Model 2 follows the steps outlined below:
-
ROI Extraction:
- Perform the same ROI extraction as in Model 1.
-
Mask 1 Creation:
- Create the first mask to eliminate empty spaces based on an equalized histogram and threshold.
-
Mask 2 Generation:
- Generate the second mask as an output from the first model, with the last threshold set to
THRESH_BINARY_INV
to remove artifacts outside regions with potential veins.
- Generate the second mask as an output from the first model, with the last threshold set to
-
Gabor Filter and Mask Application:
- Create the ROI by employing a Gabor filter with the specified parameters.
- Generate 48 images of the Gabor filter applied with varying theta and sigma, then average them.
- Apply a single CLAHE filtration with adaptive thresholding to eliminate elements created between the veins.
-
Mask Application and Morphological Opening:
- Apply both masks inverted to the ROI.
- Apply morphological opening to fill in small voids with a kernel size of 5.
The project is developed using Python 3.8.10. Follow the steps below to set up the project:
-
Create a Virtual Environment:
- Open a terminal and run the following command to create a virtual environment named
.venv
:python -m venv .venv
- Open a terminal and run the following command to create a virtual environment named
-
Activate the Virtual Environment:
- Activate the virtual environment by running the following command:
source .venv/bin/activate
- Activate the virtual environment by running the following command:
-
Install Requirements:
- Install the required packages listed in the
requirements.txt
file using the following command:pip install -r requirements.txt
- Install the required packages listed in the
The project file structure should be organized as follows. Note that datasets are not provided in the repository due to their size (7200 images). The images_l_940_train
directory should contain left-hand images from 100 individuals from the first scanning (300 images). There are four files for each model, marked with modelX.
/.
├── dataset
│ ├── images
│ ├── images_l_940_train
│ └── ...
├── evaluator_model1.sh
├── evaluator_model2.sh
├── model1_accuracy.txt
├── model1.ipynb
├── model2_accuracy.txt
├── model2.ipynb
├── requirements.txt
├── script_model1.py
└── script_model2.py
The script script_modelX.py
is designed for training and matching palm images. It supports two modes: --train
and --match
.
The script supports the following arguments:
usage: script_modelX.py [-h]
[--train base_dir original_dir destination_dir]

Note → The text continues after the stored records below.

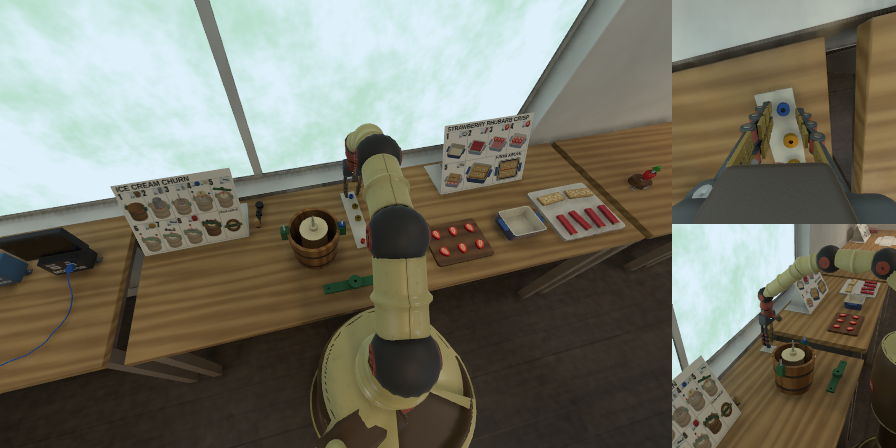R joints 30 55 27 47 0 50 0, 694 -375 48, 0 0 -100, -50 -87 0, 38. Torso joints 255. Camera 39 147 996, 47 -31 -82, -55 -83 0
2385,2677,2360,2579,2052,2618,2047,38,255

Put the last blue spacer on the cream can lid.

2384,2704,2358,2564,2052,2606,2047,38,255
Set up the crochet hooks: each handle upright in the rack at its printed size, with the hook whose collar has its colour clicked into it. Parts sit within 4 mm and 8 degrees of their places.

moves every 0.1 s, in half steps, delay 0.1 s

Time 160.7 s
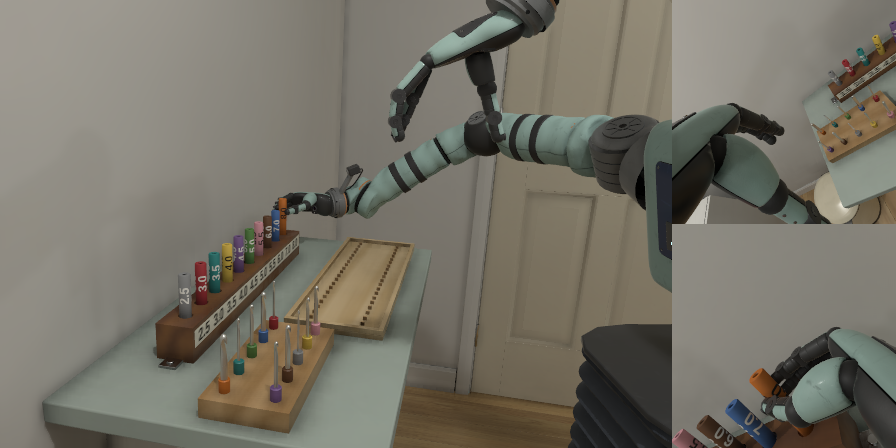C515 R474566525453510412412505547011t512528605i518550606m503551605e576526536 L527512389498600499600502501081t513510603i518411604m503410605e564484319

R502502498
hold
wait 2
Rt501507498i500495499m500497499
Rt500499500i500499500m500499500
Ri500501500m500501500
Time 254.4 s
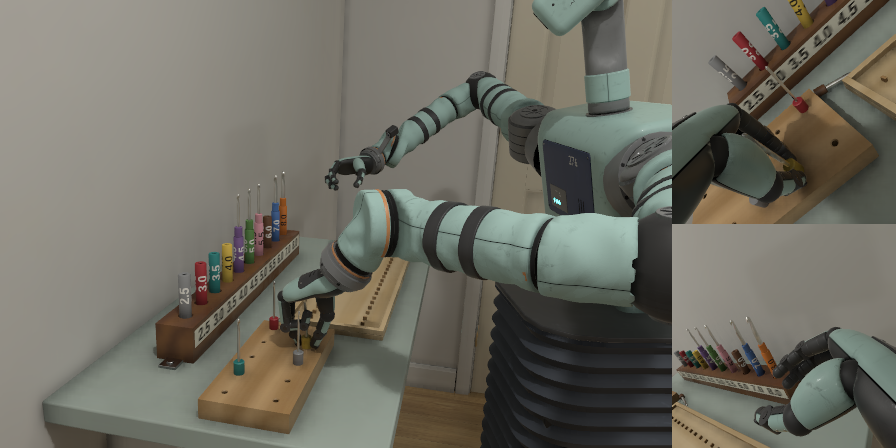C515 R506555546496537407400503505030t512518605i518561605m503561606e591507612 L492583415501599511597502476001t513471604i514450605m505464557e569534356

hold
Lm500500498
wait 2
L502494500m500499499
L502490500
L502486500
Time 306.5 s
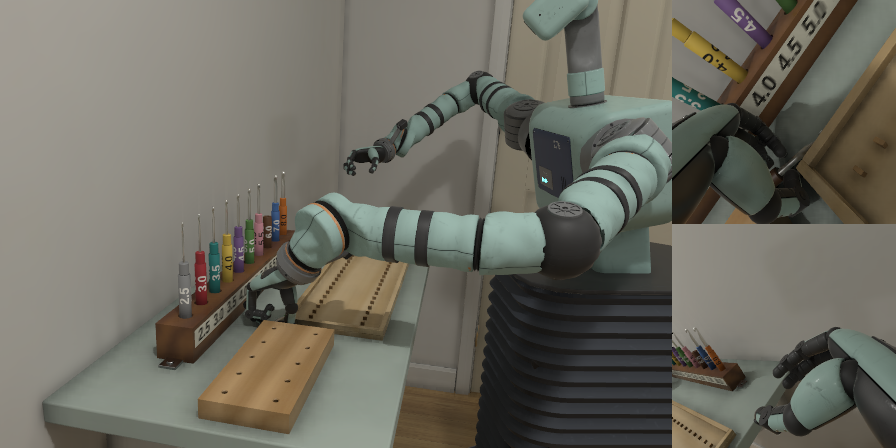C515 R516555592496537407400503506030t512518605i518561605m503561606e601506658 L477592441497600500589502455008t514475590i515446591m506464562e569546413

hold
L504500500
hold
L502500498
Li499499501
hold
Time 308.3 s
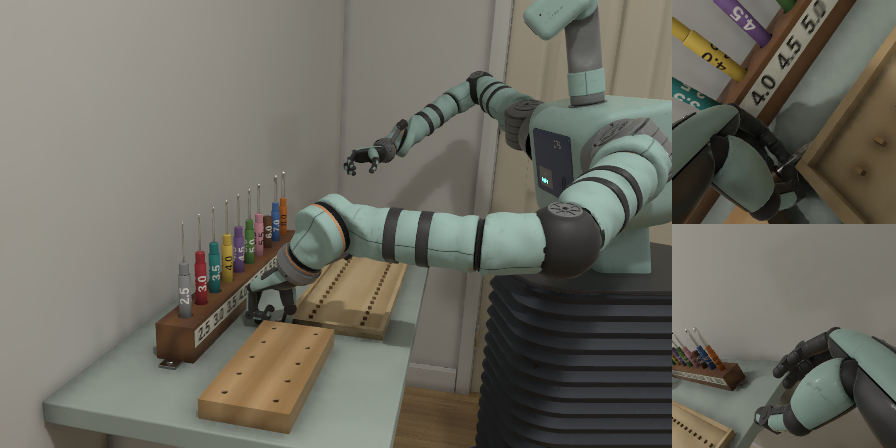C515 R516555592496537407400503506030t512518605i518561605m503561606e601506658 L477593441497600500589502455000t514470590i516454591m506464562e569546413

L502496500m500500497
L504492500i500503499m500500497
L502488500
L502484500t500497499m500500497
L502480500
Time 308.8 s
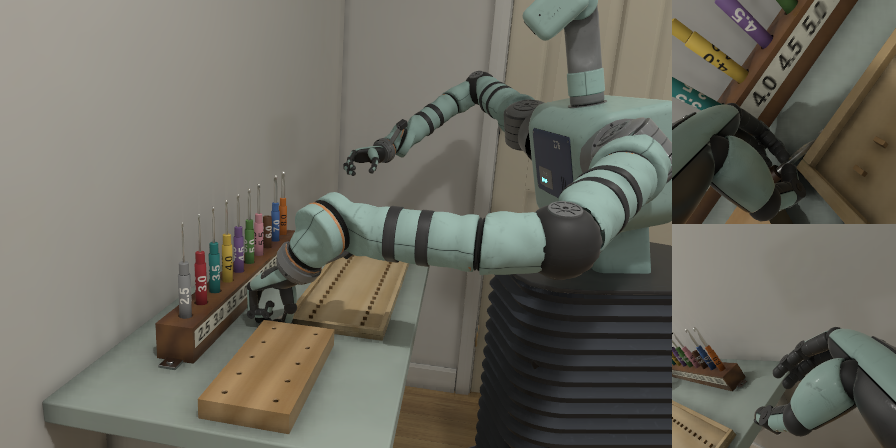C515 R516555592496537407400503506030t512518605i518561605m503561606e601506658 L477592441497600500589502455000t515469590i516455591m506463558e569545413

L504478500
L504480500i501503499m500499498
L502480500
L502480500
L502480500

[--match trained_data_path image_to_match_path]
In train mode, the script processes images and saves the image with extracted features to the destination directory. After the first training, the trained data is stored locally and accessed with each subsequent iteration.
.venv/bin/python script_modelX.py --train "dataset/" "images_l_940_train/" "images_l_940_train_marked/"
In match mode, the script uses images from the selected directory to match the passed image.
.venv/bin/python script_model2.py --match "dataset/images_l_940_train_marked/" "dataset/images/007_l_940_05.jpg"
Has the same base as the script mentioned above, but it also plots graphs to see the extraction process. PDF version is there for better readability.
Script to run automatic accuracy verification on the data collected in second run. If all above runs without a problem, all paths dont need any change.
./evaluator_model1.sh
<snip>
MODEL 1
Total Matches: 194
Total Non-Matches: 106
Percentage of Matches: 64%
./evaluator_model2.sh
<snip>
MODEL 2
Total Matches: 166
Total Non-Matches: 134
Percentage of Matches: 55%
Some of the data is not extracted correctly as there are a lot of variables which take a toll on the quality of images.
- Hand is free-floating in space. There is no stopper to set height above the camera.
- The angle to the camera is not fixed.
- The amount of light shining beside the hand.
- 940nm light may not only capture veins but also palm lines and other distortions.